Animals Animals: Make Mine Chocolate
An Easter plea to protect bunnies and chicks. Also: Another perspective of chicks in the city.
by Sunny Branson
On a recent trip to a farm supply store to purchase bedding for my guinea pigs, I heard the soft delicate sound of chirping birds. I followed the peeps to several stacked cages stocked with dozens upon dozens of baby chicks in all their Easter promotion glory. Two women were each holding a chick gushing about their cuteness.
Working in animal rescue, I know all too well the harsh reality faced by most live animals purchased as Easter gifts. Each year, come May and June, after the novelty wears off, unwanted Easter chicks and bunnies fill local rescues; or worse, are dumped outside where the animals are ill-equipped to find food or protect themselves from predators, cars and illness-a virtual death sentence.
Well-intended purchasers may try for several months to raise the animals and provide them good lives. Most soon realize they are not prepared to raise an adult chicken or a rambunctious rabbit.
In 2002, in an attempt to address the problem, the Columbus House Rabbit Society began the "Make Mine Chocolate" campaign to educate the public on the realities of living with a rabbit and encouraging giving chocolate bunnies as Easter gifts rather than live rabbits.
"The goal of the campaign is to break the cycle of acquisition and relinquishment of live animals," said Terri Cook, vice president of the society. "Our aim is to educate the public about the responsibilities involved in keeping a companion rabbit."
Acquiring a rabbit is a long-term commitment; they can live more than 10 years. They can make wonderful companion pets, but people should know the realities of living with a rabbit before making a decision to bring one home. They are not the easy-to-care-for inexpensive pets we've been led to believe.
Rabbits are intelligent and have a highly developed social order, so do best with the companionship of at least one other rabbit. Exercise and mental stimulation are crucial, which means they need plenty of out-of-cage time, which also means "rabbit proofing" your home. In addition to daily pellets, veggies and hay, they need regular visits to an exotics vet experienced with rabbits. Another consideration is space. Most pet store-bought cages are not nearly big enough for an adult rabbit.
Chickens, too, can live up to 10 years and need commitment and proper care for their entire lives.
Raising a chicken has its challenges, but starting with a fuzzy Easter chick removed from its mother only days after hatching presents additional challenges.
"I have many different animals on the farm, and hens are by far the best mothers," says Faith Ching of Ching Farm Animal Sanctuary. "They start communicating with their chicks while still in the egg and form very strong bonds. Once hatched, they teach their chicks everything they need to learn about… well, about how to be chickens."

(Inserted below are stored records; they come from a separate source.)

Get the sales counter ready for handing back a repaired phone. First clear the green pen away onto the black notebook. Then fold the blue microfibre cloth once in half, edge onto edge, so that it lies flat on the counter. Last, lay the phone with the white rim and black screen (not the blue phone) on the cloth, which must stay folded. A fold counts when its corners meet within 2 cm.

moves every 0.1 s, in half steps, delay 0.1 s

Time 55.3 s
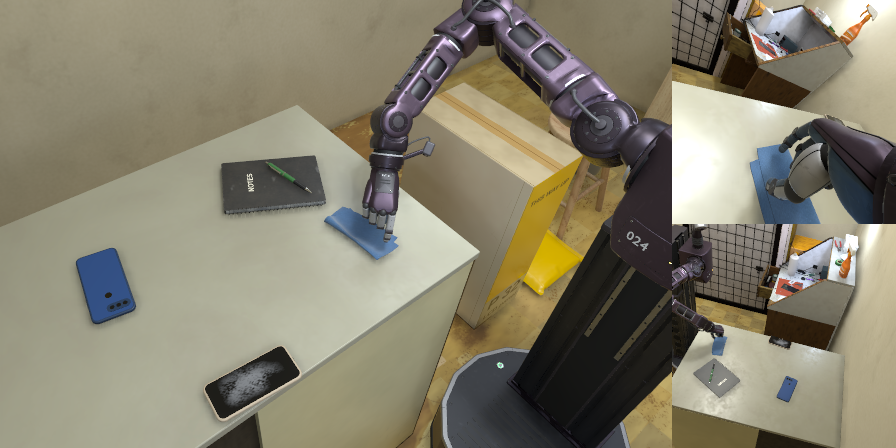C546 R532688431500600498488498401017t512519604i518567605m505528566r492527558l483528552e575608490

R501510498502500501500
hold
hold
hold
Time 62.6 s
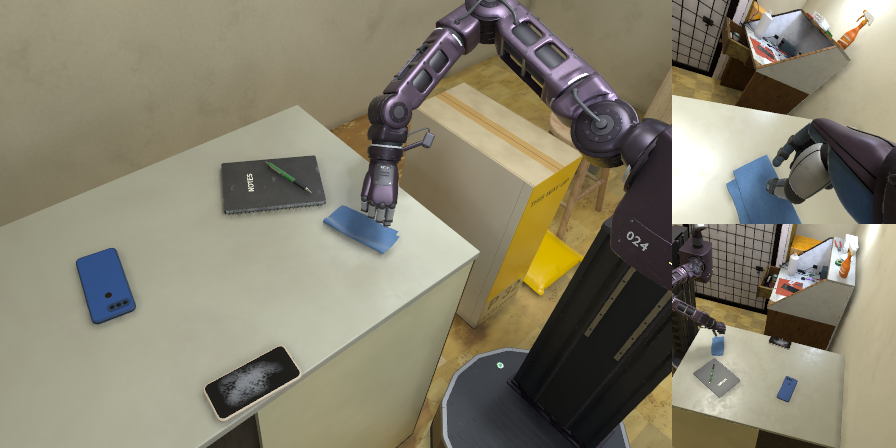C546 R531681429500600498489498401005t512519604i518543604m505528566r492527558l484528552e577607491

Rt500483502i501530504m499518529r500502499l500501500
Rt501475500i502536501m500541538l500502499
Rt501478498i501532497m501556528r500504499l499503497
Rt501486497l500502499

Optimally, chicks should stay with their mothers for three to four months to learn all they can from her-where to find food and water; where to roost and nest, how to protect themselves from predators, and when to get out of the sun. Baby chicks are very delicate and without their mothers moderating their temperature, they can easily die.
The first consideration before obtaining a chick is the zoning laws. Space is another consideration – overcrowded chickens may become irritable and peck one another. Chickens are temperature sensitive, require dust baths to keep feathers clean and free of mites, and must be kept safe from predators. Like rabbits, they are social animals who do best in groups or with the company of at least one other chicken.
The point is that all animals have specific, often complex needs. Just being small does not make an animal disposable, and they should not be purchased on impulse or for novelty. Bringing any animal into your home should be a planned, well-thought out decision and never just "for the kids."
Animal rescues and municipal shelters don't have the resources to deal with all the unwanted chicks, bunnies and other small animals abandoned after Easter, so they often resort to euthanasia even if the animal is healthy and friendly.
Please make an informed decision when considering your Easter gifts. Toys and books make wonderful Easter basket fillers. Or, maybe you could make yours chocolate?
Sunny Branson is co-owner of Single Malt Media, volunteers for Wasatch Animal Rescue and sponsors two pot-bellied pigs at Ching Farm Sanctuary.